Why __syncthreads() barrier synchronisation after aTile[threadIdx.y][threadIdx.x] = a[row*TILE_DIM+threadIdx.x]; in the above kernel is NOT neccessary?

So…, Something to do with the value of TILE_DIM and the number of threads per block spawned…

Ok. blockDim.x, blockDim.y and TILE_DIM= 16. so one block consist of 256 threads.

now lets say warp 0 is running and doing the following:

aTile[threadIdx.y][threadIdx.x] = a[row*TILE_DIM+threadIdx.x];

the above transfer will take some time. Now if we dont put a barrier and start the following instructions

for (int i = 0; i < TILE_DIM; i++) { 

	sum += aTile[threadIdx.y][i]* b[i*N+col]; 

  }

when still the job of data copy is in progress, dont you think I will be getting wrong values in sum? For example the value aTile[14][0] is being used in sum when still it is not loaded into aTile…(or the loading is still in progress)

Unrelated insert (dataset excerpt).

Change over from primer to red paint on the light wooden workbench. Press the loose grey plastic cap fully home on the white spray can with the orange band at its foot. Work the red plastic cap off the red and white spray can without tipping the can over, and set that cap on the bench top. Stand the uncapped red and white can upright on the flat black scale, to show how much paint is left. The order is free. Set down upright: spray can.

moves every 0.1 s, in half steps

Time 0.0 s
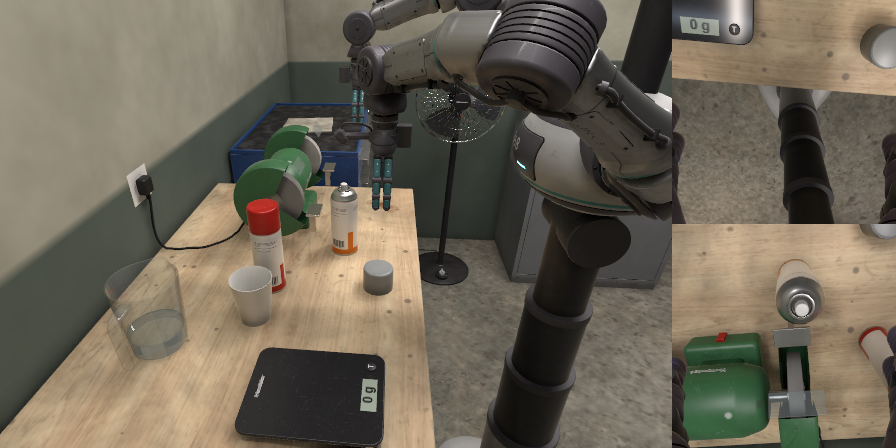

16 is half a warp size, so threads 0-15 will always work at once on the hardware ! there is no need to sync between them since they all work on the same row which they loaded there is no need for a sync.

A thread with index (threadIdx.y, threadIdx.x) performing the sum uses only values aTile[threadIdx.y][0] through aTile[threadIdx.y][15]. These values are loaded by threads with index (threadIdx.y, 0) through (threadIdx.y, 15). In other words, threads in the same half-warp as the thread doing the sum. This guarantees that the loads have been done (or the the half-warp would still be perfoming the load and not the sum). It doesn’t matter how far the other threads in the block have got because they are loading (and then summing) values of aTile[y] where y <> threadIdx.y.

Thanks for the nice explanation :-)